Теперь ему чудилось, что только мысль об этой встрече и поддерживала его всю жизнь. Оказывается, какие-то «поповские сказки» все же запали ему в голову, какой-то «опиум для народа» все же отравил ум. Его не страшила смерть, потому что впереди была сияющая даль и тонкий очерк девичьей фигуры – прямой, красивой, с длинной косой и чудесными ясными глазами, – замершей в ожидании… Но вдруг, в один ужасный день, Мурзик осознал, что никакой встречи с Верой быть не может. Она, невинно убиенная праведница, мученица, обитает в раю. Он же попадет в ад, где ему прежде казалось очень заманчиво: ведь туда должно было отправиться все веселое, все самое привлекательное: молодые, тугие, грудастые девки и бабы (а также дамы, коих Мурзиком было перепорчено великое множество), щегольская одежда и обувь, которую Мурзик очень любил (плисовые пиджаки в талию, кумачовые косоворотки, кожаные скрипучие регланы, френчи или парусиновые костюмы, сапоги с калошами или без оных, фасонные, «бутылками», или светлые штиблеты, кожаные фуражки и шляпы канотье). В ад отправятся песенки развеселые, в том числе та, старая, самая любимая:
Не понравился ей Моей жизни конец, И с немилым, назло мне, Пошла под венец. Не видала она, Как я в церкви стоял, Прислонившись к стене, Безутешно рыдал.В ад непременно отравилось бы золотишко, некогда натыренное у молодой, злой, аки бес, но такой глупой Советской республики и надежно захованное в некоем тайничке… Эх, беда, так и пролежит оно в том тайничке до Страшного суда! Мурзик делал припас на черный день, но как-то так вышло, что припас и черный день несоединимо разнеслись во времени и пространстве. В аду предстояло оказаться водочке и селедочке, и квашеной капустке, и соленым огурцам, и картошечке с маслом, и колбаске с чесноком, и белым французским булкам, толстым сладким пряникам, которые Мурзик любил до умопомрачения и которые готов был есть хоть сутки напролет, уничтожал фунтами, ну а потом, когда фунты отменили как буржуазный пережиток, килограммами… Такое ощущение, что из всей вкусной еды в рай допускались только яблоки. Яблоки Мурзик тоже очень жаловал. Особенно анис. Яблоки и Вера – это были, конечно, главные прелести райской жизни!
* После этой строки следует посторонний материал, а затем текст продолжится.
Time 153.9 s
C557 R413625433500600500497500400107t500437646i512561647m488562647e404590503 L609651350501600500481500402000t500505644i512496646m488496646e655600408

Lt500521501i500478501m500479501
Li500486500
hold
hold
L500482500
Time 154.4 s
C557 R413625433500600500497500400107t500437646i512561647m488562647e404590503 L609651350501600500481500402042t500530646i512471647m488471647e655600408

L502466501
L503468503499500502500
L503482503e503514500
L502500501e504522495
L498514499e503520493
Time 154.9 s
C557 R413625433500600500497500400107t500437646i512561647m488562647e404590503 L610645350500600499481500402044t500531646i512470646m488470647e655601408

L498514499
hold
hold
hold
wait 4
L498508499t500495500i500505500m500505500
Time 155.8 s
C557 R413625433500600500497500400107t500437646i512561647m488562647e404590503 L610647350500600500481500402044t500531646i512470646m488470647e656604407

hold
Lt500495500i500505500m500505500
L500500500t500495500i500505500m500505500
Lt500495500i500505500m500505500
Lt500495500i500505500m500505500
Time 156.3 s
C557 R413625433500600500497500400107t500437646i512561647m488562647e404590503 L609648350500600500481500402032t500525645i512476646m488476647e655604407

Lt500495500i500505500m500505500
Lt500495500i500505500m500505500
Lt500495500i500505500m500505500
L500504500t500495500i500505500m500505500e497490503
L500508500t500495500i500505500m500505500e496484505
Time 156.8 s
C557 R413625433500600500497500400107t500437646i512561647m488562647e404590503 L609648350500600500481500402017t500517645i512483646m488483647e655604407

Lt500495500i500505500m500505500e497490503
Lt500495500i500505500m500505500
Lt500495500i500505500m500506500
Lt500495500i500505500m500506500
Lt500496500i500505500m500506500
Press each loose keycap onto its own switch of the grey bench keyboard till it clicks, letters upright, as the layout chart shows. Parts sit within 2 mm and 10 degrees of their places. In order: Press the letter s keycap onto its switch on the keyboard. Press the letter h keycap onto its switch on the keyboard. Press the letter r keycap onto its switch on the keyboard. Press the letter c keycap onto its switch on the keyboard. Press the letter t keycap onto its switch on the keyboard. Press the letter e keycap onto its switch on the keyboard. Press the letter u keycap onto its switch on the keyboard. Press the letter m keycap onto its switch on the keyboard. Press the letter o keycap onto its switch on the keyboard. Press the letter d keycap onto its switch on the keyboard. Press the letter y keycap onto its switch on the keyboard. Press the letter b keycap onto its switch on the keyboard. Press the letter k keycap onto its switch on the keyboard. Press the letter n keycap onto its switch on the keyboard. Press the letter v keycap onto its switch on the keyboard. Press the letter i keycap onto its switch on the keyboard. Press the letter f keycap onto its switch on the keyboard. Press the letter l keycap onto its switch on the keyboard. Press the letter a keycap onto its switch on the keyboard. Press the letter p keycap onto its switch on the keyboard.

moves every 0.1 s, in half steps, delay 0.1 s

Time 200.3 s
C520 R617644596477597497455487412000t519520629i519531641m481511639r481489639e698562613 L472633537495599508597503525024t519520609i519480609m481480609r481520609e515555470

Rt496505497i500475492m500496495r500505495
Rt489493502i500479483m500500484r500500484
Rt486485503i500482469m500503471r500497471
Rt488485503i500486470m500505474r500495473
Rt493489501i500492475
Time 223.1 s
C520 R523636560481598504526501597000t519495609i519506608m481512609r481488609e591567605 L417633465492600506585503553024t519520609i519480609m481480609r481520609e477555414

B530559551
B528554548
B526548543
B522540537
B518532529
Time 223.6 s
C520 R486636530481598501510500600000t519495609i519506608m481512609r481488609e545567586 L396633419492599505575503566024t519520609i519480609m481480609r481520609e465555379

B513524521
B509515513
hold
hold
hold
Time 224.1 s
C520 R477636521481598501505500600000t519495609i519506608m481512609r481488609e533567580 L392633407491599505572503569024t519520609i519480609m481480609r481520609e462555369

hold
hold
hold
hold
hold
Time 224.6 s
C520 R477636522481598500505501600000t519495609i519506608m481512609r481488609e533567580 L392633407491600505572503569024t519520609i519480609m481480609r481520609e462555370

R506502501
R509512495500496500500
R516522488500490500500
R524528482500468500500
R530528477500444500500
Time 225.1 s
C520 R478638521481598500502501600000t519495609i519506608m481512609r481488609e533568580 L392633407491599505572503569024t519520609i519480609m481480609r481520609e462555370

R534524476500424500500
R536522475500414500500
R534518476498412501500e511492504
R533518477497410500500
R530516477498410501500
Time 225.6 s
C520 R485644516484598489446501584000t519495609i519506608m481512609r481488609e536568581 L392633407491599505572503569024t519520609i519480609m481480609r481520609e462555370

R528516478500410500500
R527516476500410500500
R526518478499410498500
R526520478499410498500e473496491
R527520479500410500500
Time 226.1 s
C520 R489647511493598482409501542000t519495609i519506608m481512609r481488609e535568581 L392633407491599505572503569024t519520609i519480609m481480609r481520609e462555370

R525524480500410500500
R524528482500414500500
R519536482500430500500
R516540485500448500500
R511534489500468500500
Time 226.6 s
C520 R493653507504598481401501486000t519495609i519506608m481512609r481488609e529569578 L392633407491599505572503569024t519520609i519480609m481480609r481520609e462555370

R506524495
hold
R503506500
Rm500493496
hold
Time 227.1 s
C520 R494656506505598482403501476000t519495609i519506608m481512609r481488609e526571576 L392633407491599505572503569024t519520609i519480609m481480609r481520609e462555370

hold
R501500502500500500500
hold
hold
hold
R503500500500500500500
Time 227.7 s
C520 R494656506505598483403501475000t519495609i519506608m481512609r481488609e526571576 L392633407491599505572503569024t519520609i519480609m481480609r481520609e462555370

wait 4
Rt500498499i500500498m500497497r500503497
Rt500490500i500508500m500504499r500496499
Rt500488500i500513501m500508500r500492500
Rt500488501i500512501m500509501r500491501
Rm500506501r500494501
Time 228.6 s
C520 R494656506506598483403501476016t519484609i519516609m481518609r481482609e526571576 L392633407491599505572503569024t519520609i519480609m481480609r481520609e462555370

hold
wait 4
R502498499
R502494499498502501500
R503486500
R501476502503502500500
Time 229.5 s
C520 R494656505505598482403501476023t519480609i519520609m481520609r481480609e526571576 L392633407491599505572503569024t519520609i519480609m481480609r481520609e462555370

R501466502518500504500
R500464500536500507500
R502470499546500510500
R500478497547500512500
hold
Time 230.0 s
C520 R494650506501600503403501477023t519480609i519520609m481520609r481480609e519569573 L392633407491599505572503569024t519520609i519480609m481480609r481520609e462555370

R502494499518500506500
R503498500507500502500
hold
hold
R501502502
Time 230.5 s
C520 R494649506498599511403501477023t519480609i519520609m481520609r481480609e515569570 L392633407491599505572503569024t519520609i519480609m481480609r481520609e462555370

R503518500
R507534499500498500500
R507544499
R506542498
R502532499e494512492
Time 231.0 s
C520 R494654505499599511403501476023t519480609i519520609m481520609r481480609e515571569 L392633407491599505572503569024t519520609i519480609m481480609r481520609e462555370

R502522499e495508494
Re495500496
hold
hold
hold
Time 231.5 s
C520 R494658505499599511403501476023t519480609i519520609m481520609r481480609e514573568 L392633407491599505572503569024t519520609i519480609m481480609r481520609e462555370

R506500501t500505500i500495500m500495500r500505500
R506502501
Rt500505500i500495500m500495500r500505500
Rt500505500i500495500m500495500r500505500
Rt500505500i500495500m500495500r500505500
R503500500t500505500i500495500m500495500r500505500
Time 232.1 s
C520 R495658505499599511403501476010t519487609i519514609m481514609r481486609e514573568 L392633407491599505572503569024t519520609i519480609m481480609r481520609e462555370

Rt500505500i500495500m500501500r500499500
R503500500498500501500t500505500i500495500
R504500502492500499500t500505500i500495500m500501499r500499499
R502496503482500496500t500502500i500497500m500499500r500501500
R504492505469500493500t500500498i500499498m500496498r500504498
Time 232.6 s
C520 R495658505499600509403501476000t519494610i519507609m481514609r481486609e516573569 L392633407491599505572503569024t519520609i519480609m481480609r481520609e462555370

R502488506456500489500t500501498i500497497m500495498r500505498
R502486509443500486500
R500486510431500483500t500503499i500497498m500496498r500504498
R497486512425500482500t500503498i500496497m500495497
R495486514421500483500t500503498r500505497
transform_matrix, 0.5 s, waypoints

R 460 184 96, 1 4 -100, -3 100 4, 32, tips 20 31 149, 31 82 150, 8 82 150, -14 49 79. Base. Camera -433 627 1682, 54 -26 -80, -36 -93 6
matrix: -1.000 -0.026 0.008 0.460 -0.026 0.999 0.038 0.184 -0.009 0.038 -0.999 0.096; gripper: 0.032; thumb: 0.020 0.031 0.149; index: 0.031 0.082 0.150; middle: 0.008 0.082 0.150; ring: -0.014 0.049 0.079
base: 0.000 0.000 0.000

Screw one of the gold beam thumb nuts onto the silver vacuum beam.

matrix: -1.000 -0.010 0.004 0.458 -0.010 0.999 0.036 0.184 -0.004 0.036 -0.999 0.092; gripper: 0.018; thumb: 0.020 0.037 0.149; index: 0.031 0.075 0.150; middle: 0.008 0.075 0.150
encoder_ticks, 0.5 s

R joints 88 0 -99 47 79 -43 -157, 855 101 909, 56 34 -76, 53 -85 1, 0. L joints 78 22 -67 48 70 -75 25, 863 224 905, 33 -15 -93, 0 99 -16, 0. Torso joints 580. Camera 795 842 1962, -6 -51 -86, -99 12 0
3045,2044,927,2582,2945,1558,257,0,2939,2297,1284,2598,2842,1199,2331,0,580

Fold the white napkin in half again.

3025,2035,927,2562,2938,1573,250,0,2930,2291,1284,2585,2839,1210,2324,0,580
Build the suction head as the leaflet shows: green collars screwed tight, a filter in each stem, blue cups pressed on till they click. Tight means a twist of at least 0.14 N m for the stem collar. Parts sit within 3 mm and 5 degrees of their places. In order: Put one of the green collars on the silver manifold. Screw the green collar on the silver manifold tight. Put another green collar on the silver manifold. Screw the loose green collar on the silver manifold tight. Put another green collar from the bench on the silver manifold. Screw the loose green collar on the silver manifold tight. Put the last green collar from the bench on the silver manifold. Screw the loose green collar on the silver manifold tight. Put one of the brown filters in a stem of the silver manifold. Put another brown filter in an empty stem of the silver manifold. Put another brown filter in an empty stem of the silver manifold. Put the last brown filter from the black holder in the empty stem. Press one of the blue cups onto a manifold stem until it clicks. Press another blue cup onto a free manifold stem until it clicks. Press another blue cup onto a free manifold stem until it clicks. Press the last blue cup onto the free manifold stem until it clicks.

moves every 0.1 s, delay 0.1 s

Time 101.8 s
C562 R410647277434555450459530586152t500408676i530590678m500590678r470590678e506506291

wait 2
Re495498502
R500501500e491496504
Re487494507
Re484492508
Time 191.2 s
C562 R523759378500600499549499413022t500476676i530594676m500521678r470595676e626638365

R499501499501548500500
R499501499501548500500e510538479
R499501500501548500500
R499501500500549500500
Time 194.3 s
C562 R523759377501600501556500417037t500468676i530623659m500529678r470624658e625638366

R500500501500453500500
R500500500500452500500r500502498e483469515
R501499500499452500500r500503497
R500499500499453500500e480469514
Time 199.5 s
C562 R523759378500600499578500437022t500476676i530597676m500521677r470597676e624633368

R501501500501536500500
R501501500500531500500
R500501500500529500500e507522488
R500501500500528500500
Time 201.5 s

А между тем Мурзик понимал, что оказаться в раю у него нет никакой надежды. Руки его в крови не то что по локоть… всей воды мира не хватит, чтобы их отмыть. И всего в мире щелока. Их ни в каком чистилище не отчистят! Куда с такими-то ручищами он собрался, в какой, к черту, рай? Гореть, гореть ему в аду… Да это ладно, а вот что неладно, так то, что встречи с Верой не будет!
Разве что он исхитрится – и заслужит прощение у вышних сил…
А как его заслужить?
Мурзик думал-думал – и выискал-таки ответ: если Вера была мученицей, значит, и ему предстоит сделаться таким же мучеником, страданиями искупить грехи.